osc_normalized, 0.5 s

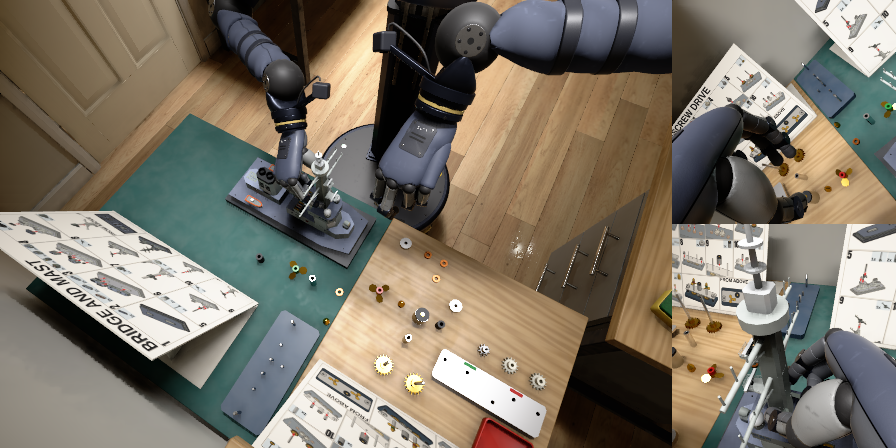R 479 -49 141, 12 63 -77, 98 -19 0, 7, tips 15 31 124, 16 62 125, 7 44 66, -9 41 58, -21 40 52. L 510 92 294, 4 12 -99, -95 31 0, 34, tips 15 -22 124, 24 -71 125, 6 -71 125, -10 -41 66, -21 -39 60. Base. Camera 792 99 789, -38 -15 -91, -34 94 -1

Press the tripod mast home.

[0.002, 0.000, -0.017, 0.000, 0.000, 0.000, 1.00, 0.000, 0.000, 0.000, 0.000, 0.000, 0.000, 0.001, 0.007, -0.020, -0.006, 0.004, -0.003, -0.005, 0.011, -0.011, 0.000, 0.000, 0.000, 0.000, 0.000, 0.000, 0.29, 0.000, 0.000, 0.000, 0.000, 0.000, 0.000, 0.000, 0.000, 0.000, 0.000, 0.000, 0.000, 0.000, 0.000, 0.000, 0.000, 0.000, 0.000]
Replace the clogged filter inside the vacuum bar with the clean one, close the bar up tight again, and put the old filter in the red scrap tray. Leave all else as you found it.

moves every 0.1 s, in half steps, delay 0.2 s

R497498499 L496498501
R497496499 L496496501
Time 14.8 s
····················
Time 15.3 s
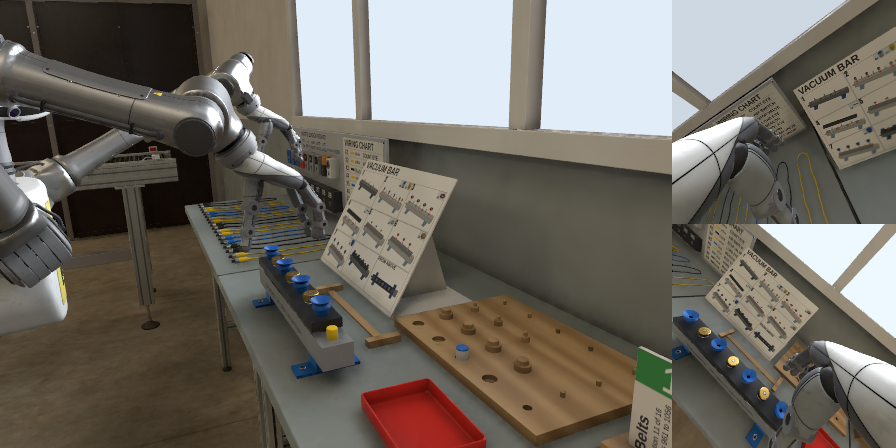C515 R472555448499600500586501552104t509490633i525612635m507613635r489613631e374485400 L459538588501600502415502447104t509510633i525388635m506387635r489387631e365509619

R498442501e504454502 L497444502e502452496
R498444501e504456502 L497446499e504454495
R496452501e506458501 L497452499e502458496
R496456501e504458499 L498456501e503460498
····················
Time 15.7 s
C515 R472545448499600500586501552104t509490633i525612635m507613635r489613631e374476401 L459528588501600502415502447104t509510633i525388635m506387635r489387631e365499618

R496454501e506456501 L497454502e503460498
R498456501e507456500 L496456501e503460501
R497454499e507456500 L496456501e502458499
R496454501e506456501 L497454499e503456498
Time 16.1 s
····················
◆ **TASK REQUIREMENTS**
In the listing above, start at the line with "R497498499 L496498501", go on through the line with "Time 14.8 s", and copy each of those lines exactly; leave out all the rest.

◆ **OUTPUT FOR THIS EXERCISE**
R497498499 L496498501
R497496499 L496496501
Time 14.8 s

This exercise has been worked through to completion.